I continued to work on the Blueprint I was working with last week and hooked up a walking animation. I also tweaked it so that every few seconds, it would check whether or not it could still see the player and decide whether to continue chasing the player or stop. If the bear runs into the player, the player character will die and the level will restart, since bears are unkillable in melee combat in The Long Dark.

I worked a bit more on the metrics level and added grid materials to everything, but ended up leaving the majority of the rest of the gym as it was. I would have liked to work a bit more on the bear, and maybe still will before the level is complete, since the bear kill is very jarring at the moment, but I was sick and didn't have the energy to add much polish before the gym was due.


Once I was feeling better, though, I started working on the actual level. I created two simple assets in Maya to start building the level--a pine tree and a section of railway--and then imported them into Unreal. I created a foliage asset with the tree in Unreal and tweaked the settings to allow some variation in size and position. I had made simple foliage assets before in the past, and something I struggled with somewhat frequently was with getting trees to stand up straight and not align with the angle of the ground, so I was excited to realize there was an easy spot to uncheck a box and get all of the trees to be placed pointing up.

 

I also brought in the railway piece. Originally, I was planning to just duplicate it over and over along the path of the tracks, but then I remembered the spline tool we had created last semester in class and decided to try recreating it. I had struggled a bit in class last semester to get the pipes we added to the spline to show up correctly, so I was very happy to figure out where I had gone wrong and get the tracks to place correctly along the spline. Once I had the spline Blueprint set up, it was very easy to adjust the position and length of the track through the environment.

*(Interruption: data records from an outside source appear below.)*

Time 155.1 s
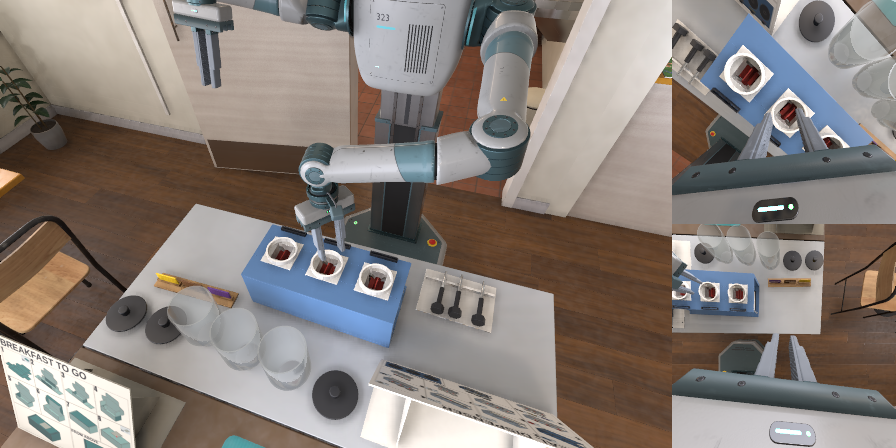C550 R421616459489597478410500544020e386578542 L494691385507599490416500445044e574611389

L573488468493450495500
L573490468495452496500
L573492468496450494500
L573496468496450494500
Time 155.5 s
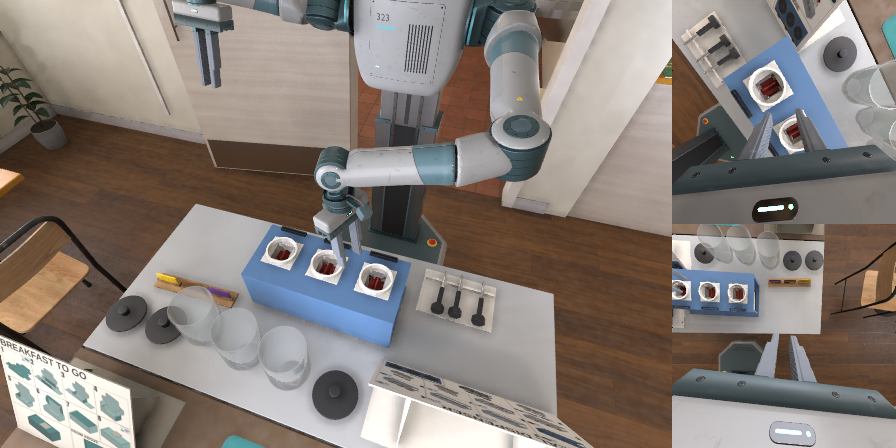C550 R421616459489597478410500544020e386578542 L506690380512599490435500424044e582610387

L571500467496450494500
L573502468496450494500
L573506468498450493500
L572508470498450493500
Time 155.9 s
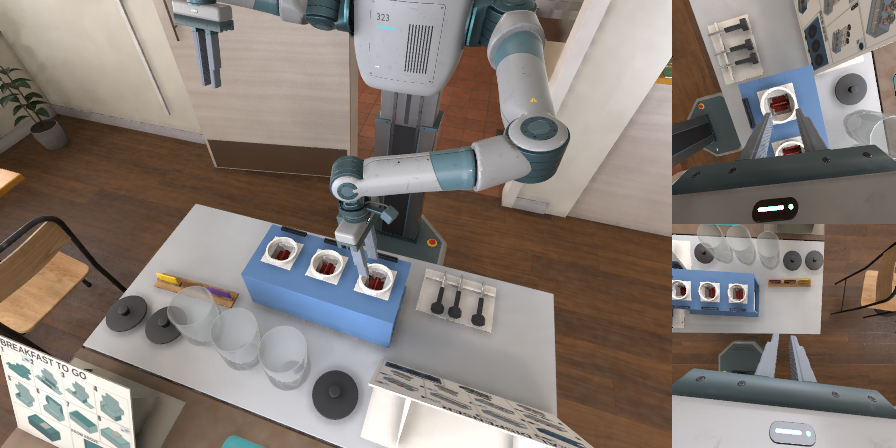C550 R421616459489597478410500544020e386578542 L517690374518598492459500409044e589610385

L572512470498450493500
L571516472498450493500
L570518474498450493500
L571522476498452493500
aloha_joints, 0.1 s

Finally, I started blocking out the train station itself. I'm planning to use CubeGrid for at least the largest shapes of the station; once I realized you weren't stuck using 1mx1m cubes all the time, I became a big CubeGrid appreciator. I started to block out the shape of the station, but I quickly realized that a perfectly rectangular building wasn't going to be very realistic or interesting. I'm planning to go back to my reference board and find some more references for the shape and size of the building to get a good feel for the type of building I'm making before going back into modeling the station.

 

I'm really happy that I took a little bit of time before starting the level to work on the colors and environment. It's definitely not a perfect match for the game, but adding even fairly low-effort props like trees feels a lot more meaningful and productive in a slightly more thematically-accurate world.